If you discover a security issue in fmha_sm100 / MiniMax Sparse Attention (MSA), please report it privately. Do not open a public GitHub issue for security-sensitive reports.
Report via one of these channels:
- GitHub private vulnerability reporting (preferred): use https://github.com/MiniMax-AI/MSA/security/advisories/new. This creates a private draft security advisory that only maintainers can see.
- Email:
model@minimax.io. Use a descriptive subject line ([MSA] <short summary>). Please do not include exploit payloads in the initial email — we will respond with a PGP key or a private issue tracker link to receive details.
Please include:
- Affected version(s) (commit SHA, tag, or PyPI version)

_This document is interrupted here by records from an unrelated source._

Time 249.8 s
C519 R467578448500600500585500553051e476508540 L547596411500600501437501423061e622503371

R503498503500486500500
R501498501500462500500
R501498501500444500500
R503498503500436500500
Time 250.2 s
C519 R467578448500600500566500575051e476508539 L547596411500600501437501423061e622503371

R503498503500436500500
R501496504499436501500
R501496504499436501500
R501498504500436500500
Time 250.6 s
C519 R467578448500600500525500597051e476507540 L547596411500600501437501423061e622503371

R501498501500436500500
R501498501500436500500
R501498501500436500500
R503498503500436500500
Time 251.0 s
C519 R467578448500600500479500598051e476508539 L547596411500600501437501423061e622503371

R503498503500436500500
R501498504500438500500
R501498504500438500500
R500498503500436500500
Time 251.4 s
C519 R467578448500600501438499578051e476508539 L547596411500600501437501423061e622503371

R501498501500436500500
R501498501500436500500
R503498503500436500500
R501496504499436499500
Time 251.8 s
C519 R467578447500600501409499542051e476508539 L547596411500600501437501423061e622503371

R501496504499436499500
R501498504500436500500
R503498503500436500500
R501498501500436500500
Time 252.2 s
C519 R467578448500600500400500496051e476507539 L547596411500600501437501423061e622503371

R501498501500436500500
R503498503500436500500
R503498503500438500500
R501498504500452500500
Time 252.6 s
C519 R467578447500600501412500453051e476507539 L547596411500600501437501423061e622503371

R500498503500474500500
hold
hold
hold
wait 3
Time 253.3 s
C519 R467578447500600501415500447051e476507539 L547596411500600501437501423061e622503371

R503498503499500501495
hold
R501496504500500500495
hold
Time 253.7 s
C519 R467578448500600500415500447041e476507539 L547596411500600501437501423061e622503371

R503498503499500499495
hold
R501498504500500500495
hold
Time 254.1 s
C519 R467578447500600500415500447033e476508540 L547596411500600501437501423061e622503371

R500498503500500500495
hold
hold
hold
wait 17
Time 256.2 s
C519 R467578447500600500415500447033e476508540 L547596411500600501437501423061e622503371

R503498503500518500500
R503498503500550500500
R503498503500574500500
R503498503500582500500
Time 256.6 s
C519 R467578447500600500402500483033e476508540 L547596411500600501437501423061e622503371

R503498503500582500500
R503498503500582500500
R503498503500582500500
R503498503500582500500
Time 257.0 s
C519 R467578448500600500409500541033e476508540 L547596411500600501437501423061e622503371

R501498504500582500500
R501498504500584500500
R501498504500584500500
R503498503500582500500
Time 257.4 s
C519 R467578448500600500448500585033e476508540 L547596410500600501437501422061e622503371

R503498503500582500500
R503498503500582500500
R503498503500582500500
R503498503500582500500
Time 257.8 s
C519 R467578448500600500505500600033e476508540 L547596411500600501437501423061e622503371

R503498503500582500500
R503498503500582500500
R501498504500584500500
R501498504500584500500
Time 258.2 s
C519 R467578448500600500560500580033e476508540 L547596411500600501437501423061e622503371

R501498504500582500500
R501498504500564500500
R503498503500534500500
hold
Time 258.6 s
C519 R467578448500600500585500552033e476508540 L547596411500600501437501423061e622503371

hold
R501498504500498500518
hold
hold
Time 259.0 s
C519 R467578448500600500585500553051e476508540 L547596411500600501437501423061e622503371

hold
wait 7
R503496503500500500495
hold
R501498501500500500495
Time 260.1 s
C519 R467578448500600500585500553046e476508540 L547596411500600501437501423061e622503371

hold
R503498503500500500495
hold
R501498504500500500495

- A clear description of the issue and its impact
- A minimal reproducer (a Python snippet, a model + input shape, etc.)
- Whether you intend to disclose publicly and on what timeline
| Version | Supported |
|---|---|
| 0.1.x | Yes (current dev) |
| < 0.1 | No |
Only the latest minor release receives security fixes. Older versions will not be patched.
- We acknowledge new reports within 3 business days.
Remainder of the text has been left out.